Cap had meant exactly that. “Aw damn, I shouldn’t have–”

“No, it’s fine. It’s just embarrassing is all.” It had gone quieter, its voice hard to pick out from the static rain against metal. Cap reeled up an empty hook, replaced the bait, and let it back down.

“You know,” he offered once he felt the weight hit the ocean floor, “when I was young I worked on a logging barge. We had to walk on top of the log piles, these towering mounds of logs– halfway to heaven my buddy always said– and we were supposed to push the logs down in manageable amounts. Now, I was brand new to the job, and what I didn’t realize was that I was supposed to be strapped into a harness-type situation.”

The corpse gave a gurgle-gasp. “You didn’t see how everybody else was? Seriously?”

Cap smiled a little. “I was seventeen, kid, I didn’t notice a whole lot. Now I’m up there and I take a stumble, and my foot hooks onto a log and brings a whole avalanche down. I slam into the deck, then a whole load of logs crash down right on top of me, but the first few get propped against the engine house and create a sort of barrier, see? So I’m stuck in this little tent of logs, and my buddies all think I’m dead, and I have to wiggle my way out of this little gap to shut ‘em all up. Now that would be a pretty damn silly way to die, don’t you think?”

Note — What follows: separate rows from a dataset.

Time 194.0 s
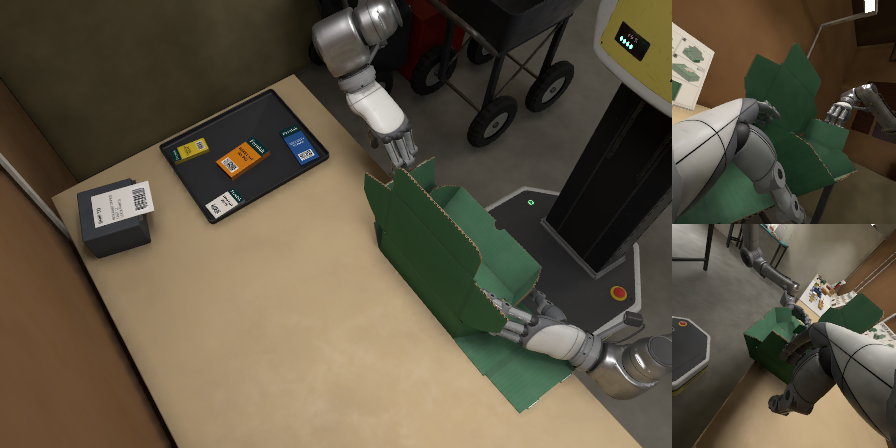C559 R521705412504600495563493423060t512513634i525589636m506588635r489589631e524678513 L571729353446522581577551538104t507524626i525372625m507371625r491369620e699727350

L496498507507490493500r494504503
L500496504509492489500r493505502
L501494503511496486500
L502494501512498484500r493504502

“That would be pretty metal, actually,” said the corpse. “Old-school. Logging accident. Like those dudes who fell into the cement when they were building dams.”

Cap shook his head. “Back then, kid, that was just another ridiculous way to die. There’s plenty of ‘em, trust me. Most deaths are pretty goddamn goofy.”

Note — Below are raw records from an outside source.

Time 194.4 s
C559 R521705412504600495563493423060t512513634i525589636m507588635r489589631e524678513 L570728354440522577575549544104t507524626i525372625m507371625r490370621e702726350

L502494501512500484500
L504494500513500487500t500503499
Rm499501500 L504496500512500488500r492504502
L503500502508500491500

“Like in a cartoon,” the corpse supplied. “I bet people have actually been killed by falling pianos or anvils at least once.”

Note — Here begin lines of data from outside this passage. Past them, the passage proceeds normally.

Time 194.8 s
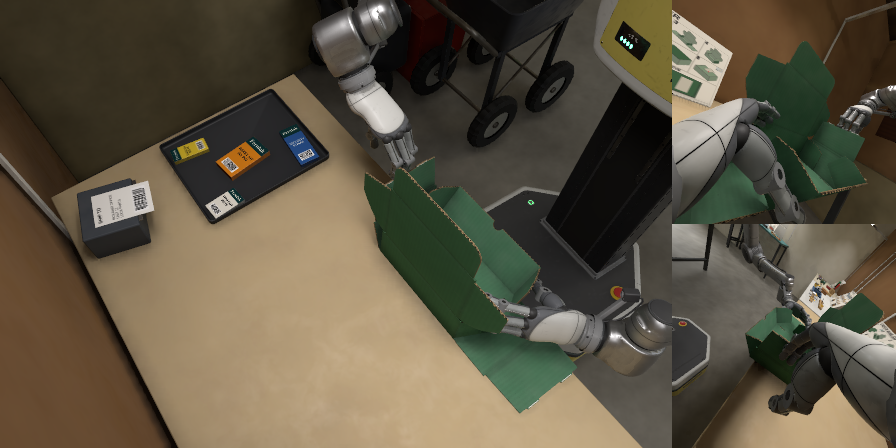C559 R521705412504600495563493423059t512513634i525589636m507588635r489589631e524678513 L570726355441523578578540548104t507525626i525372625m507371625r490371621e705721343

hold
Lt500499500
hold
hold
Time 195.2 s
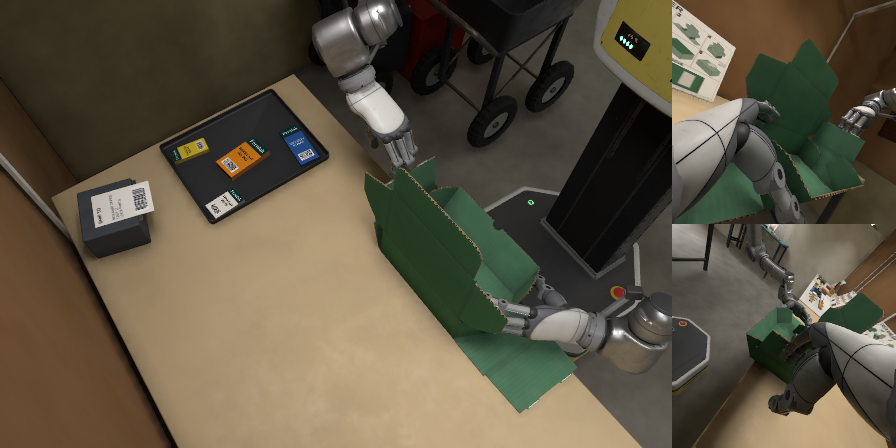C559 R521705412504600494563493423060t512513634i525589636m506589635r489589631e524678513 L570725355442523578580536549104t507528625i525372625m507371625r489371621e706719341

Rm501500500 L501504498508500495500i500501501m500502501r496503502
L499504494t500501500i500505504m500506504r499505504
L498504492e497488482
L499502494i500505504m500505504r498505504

“I bet,” agreed Cap. He laid back on the cushioned bench and blinked up at the gray sky. The tip of the fishing pole betrayed not even a nibble.

“It’s just that… I’m not new at this,” the corpse said at last. “I’ve fished my whole life, since birth, practically. But it was my first season crabbing. I thought I would know how to do it. But I was really bad. Like, really really bad. Like, ‘you’re slowing down the whole operation’ bad. And nobody liked me, obviously, because I made all their jobs way harder, and when I got my foot tangled in a rope and went over…”

“That’s a rough way to go,” Cap said, when it seemed like the corpse was done. “I’m sorry.”

“Man overboard. I cut through the rope and I came up for air, and I thought I’d done it, that I’d live, but man…” it gave a gurgling, wheezing sigh. “The boat never turned around.”

Cap sat with that a while, anger for the boat’s captain cresting in waves. “That’s on them, kid,” he said once he could unclench his jaw enough to speak. “That’s on them.”

“Yeah, I guess,” it replied.

“I would’ve turned around,” Cap said. “If I was your captain. I would have turned the whole thing around, no question. No matter how bad a crewmate you were. You’re a good kid, you know that? A damn good kid. And you didn’t deserve that.”

The corpse didn’t reply. Cap wasn’t sure what was supposed to come next, what else to say.

“You want to fish?” he finally asked.

“Sure,” the corpse replied, its voice a little stronger now, and Cap kneeled next to the body, threading his fishing pole through its remaining fingers. He rested his hands over top of the kid’s and together they let down the line.